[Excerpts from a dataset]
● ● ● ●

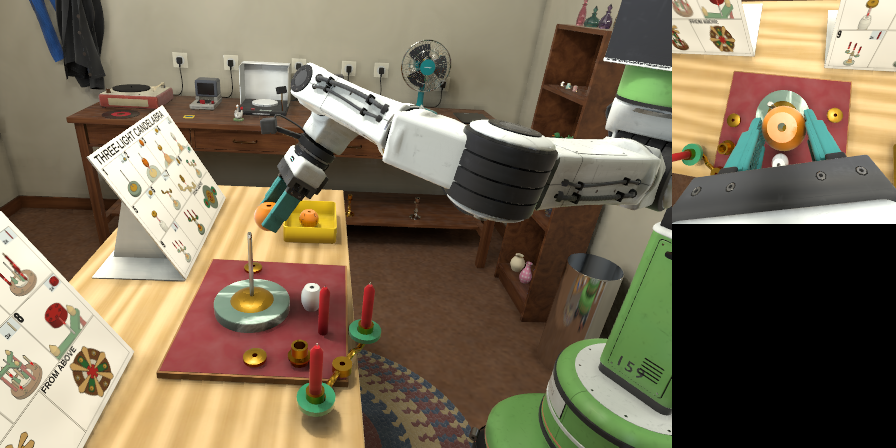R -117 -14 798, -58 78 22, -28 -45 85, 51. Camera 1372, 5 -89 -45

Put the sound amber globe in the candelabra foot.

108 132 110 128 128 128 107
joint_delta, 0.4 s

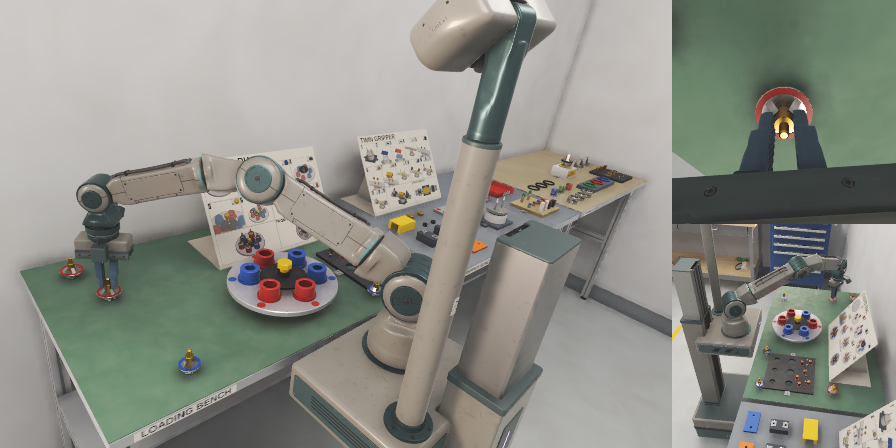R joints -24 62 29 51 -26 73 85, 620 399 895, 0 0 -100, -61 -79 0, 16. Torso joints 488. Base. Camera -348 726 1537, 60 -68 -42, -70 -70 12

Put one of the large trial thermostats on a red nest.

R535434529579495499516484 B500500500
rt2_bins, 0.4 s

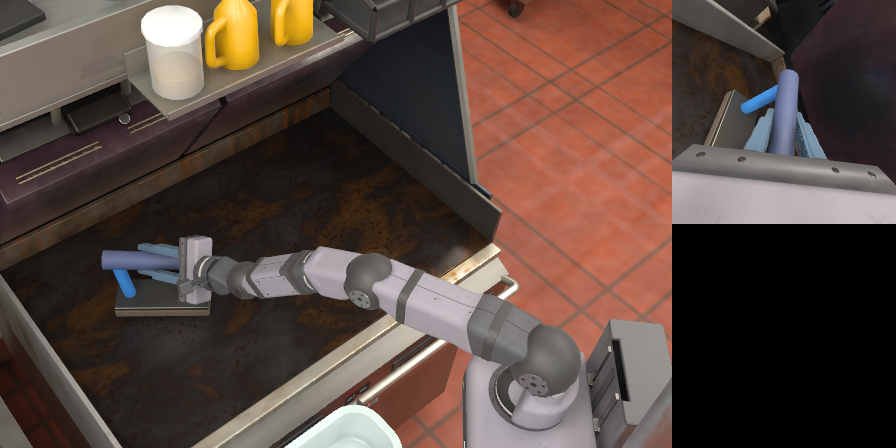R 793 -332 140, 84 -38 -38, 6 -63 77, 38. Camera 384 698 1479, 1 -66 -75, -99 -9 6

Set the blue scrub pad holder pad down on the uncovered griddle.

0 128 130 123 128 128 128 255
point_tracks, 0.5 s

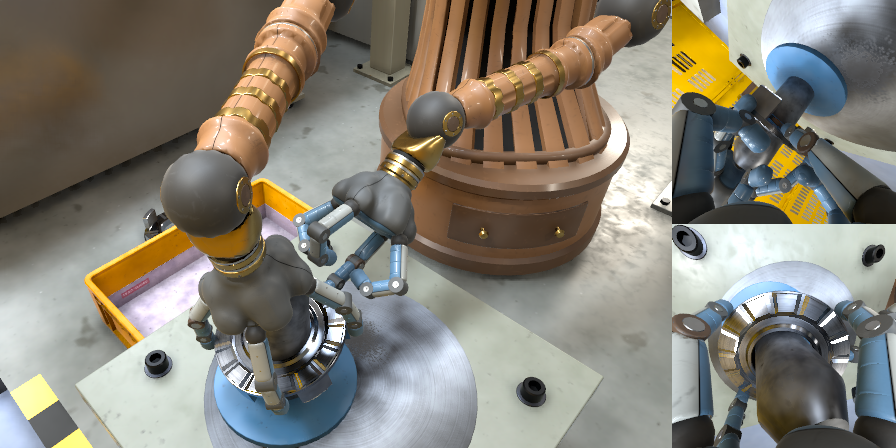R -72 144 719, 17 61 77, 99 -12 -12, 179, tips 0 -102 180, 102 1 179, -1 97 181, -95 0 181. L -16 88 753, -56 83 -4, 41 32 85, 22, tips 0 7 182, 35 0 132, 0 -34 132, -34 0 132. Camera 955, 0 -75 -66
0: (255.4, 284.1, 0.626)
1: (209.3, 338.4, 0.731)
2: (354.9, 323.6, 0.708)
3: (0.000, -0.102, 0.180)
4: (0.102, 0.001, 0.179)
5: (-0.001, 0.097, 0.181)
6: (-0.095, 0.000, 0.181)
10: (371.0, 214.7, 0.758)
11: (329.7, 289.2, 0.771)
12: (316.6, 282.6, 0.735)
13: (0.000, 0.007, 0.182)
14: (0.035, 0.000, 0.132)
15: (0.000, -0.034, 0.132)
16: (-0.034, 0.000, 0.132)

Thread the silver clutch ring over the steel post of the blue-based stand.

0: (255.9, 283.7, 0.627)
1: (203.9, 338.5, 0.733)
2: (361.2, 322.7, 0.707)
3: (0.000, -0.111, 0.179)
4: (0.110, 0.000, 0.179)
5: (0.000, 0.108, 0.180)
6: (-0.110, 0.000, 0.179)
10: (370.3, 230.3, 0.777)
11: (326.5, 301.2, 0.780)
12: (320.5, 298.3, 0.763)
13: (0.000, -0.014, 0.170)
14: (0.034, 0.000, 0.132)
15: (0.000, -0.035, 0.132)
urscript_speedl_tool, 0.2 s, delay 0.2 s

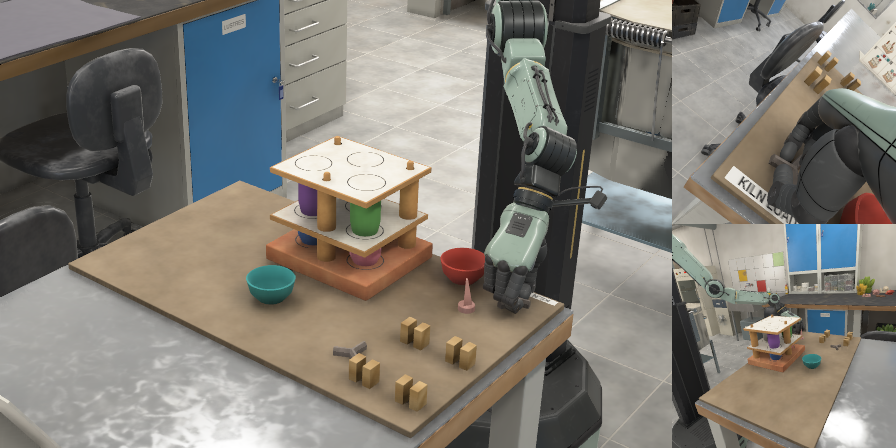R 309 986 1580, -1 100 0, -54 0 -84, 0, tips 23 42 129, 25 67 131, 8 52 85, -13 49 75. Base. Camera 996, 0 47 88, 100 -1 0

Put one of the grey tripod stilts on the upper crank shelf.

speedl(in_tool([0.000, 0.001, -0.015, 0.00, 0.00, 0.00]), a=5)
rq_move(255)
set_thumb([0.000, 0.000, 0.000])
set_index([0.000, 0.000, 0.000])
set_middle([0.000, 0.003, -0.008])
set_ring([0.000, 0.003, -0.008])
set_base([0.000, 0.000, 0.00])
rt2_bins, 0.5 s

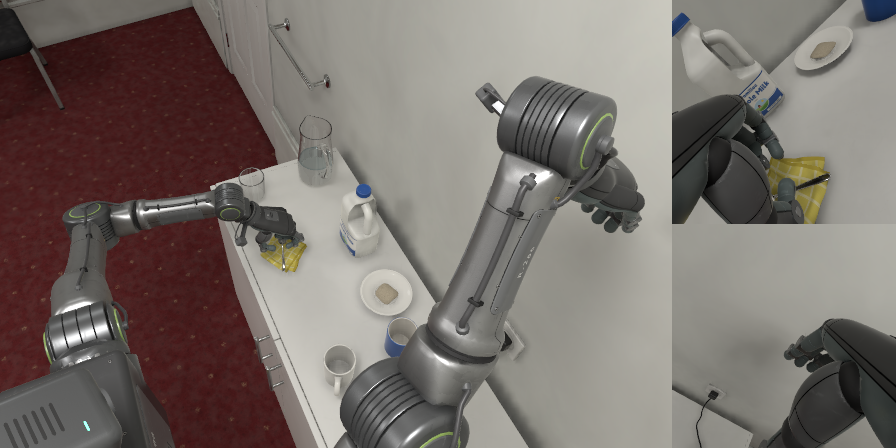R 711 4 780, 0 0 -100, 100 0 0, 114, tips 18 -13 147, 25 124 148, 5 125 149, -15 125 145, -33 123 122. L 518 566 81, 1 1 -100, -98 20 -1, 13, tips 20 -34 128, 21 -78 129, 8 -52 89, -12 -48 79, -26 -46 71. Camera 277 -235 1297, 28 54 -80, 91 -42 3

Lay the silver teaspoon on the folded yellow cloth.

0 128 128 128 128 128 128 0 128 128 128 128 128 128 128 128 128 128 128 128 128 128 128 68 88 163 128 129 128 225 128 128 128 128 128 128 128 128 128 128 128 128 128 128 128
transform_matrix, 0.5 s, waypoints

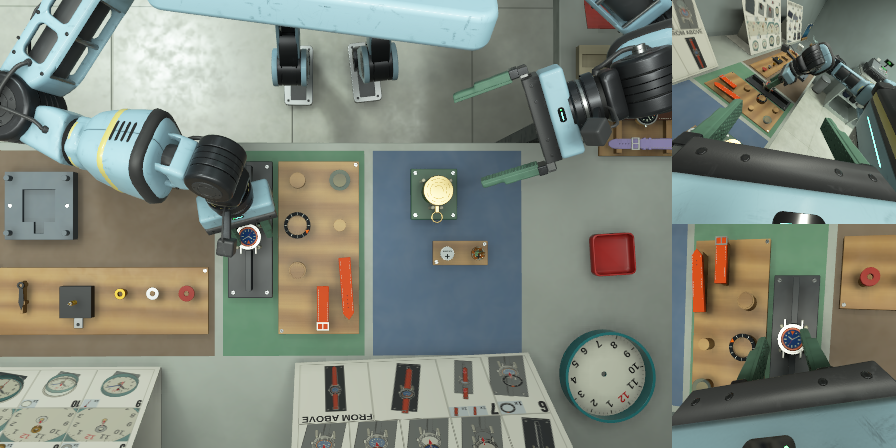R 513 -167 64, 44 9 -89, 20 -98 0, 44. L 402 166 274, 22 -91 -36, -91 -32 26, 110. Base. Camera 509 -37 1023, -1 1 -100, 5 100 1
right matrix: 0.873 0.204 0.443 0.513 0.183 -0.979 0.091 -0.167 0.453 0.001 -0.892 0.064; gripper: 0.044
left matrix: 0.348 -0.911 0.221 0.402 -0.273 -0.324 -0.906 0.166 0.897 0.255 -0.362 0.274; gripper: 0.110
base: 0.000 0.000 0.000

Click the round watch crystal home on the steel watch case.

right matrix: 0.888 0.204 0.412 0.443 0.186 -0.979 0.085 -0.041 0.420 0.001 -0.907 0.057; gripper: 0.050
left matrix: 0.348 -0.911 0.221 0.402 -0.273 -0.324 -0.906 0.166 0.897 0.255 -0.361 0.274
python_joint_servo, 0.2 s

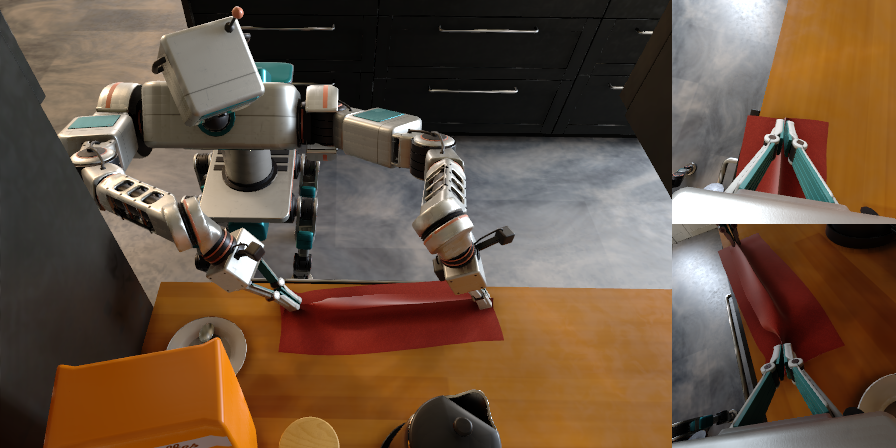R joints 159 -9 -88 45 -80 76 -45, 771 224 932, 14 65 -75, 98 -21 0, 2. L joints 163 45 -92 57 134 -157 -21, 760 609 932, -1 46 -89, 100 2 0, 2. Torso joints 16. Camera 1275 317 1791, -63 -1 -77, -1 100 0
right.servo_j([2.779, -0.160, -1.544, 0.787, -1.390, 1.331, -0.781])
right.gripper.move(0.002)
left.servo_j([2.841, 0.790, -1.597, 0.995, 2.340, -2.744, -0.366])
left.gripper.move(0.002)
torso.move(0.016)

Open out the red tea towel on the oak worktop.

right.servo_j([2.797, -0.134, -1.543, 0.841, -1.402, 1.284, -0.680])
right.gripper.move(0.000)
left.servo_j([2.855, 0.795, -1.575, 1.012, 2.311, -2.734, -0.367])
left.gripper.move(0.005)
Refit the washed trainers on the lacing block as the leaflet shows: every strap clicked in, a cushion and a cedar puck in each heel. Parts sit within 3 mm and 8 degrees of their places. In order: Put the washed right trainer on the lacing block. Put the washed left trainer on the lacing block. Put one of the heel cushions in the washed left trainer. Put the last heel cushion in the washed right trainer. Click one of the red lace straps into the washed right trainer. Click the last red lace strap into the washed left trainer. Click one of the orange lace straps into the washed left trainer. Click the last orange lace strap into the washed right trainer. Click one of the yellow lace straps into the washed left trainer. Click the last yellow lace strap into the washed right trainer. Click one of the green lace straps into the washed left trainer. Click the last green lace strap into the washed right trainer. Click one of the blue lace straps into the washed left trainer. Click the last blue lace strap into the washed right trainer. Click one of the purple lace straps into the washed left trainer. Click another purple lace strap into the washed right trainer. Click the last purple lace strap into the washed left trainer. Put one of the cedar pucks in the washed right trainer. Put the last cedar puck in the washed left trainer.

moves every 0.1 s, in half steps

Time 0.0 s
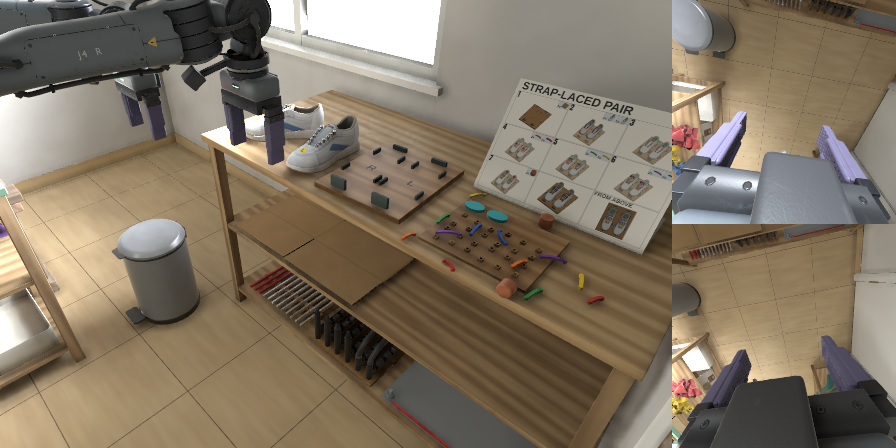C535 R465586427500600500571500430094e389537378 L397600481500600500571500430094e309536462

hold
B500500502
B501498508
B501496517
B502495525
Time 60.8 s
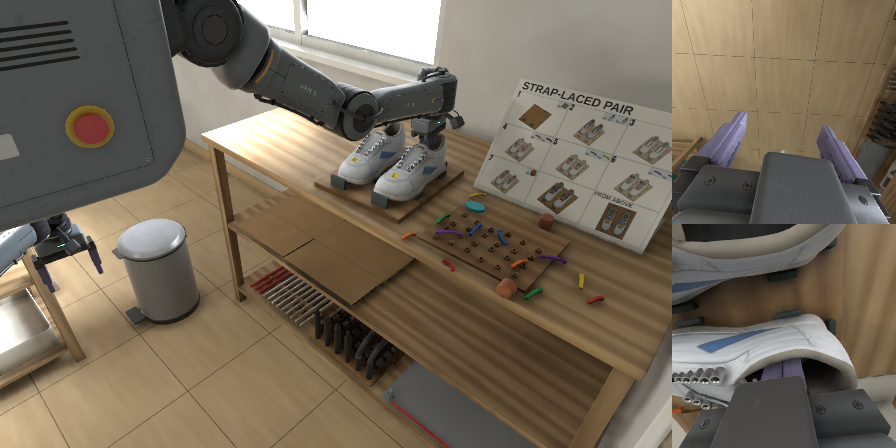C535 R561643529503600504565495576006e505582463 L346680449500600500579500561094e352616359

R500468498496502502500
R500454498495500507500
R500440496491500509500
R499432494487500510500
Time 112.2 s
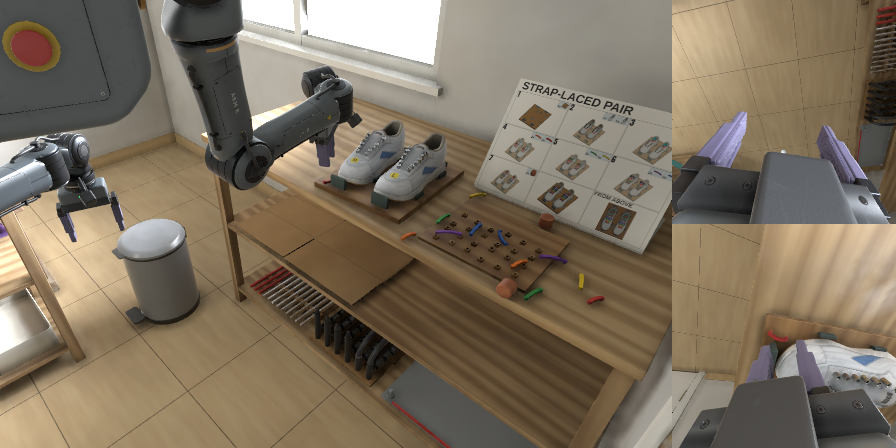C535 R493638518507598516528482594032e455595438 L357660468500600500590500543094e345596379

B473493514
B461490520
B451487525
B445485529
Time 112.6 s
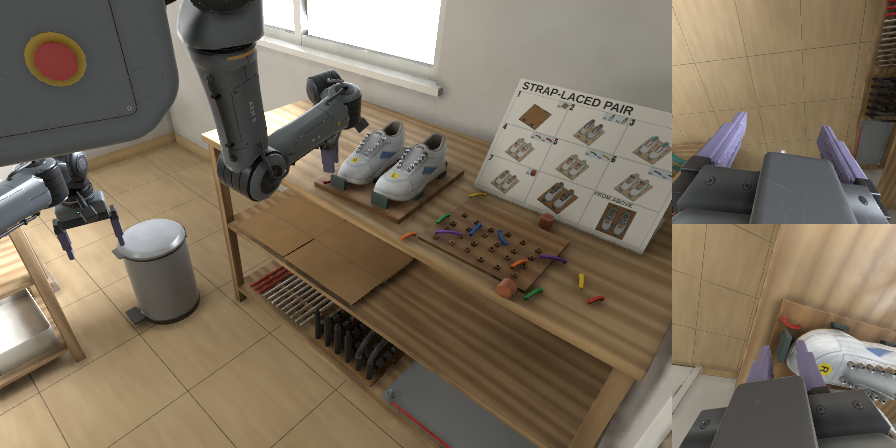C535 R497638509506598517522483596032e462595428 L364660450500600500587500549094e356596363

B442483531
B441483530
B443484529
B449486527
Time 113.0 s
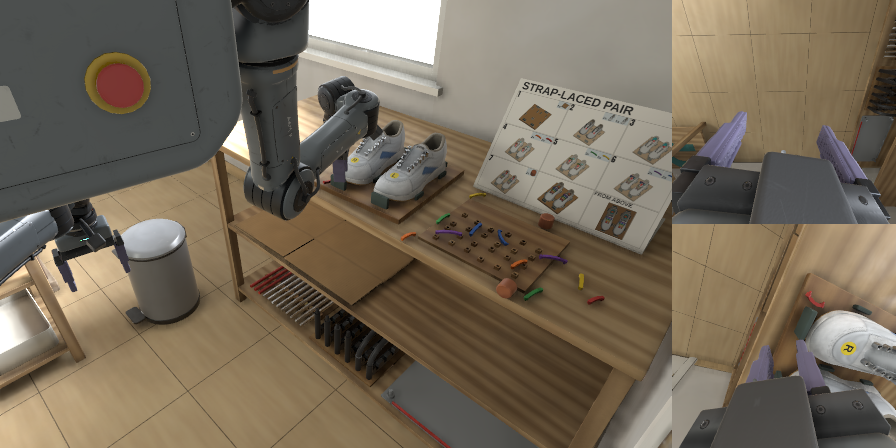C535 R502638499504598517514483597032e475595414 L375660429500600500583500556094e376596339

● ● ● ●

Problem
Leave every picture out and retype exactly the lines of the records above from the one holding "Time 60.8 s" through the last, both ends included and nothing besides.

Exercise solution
Time 60.8 s
C535 R561643529503600504565495576006e505582463 L346680449500600500579500561094e352616359

R500468498496502502500
R500454498495500507500
R500440496491500509500
R499432494487500510500
Time 112.2 s
C535 R493638518507598516528482594032e455595438 L357660468500600500590500543094e345596379

B473493514
B461490520
B451487525
B445485529
Time 112.6 s
C535 R497638509506598517522483596032e462595428 L364660450500600500587500549094e356596363

B442483531
B441483530
B443484529
B449486527
Time 113.0 s
C535 R502638499504598517514483597032e475595414 L375660429500600500583500556094e376596339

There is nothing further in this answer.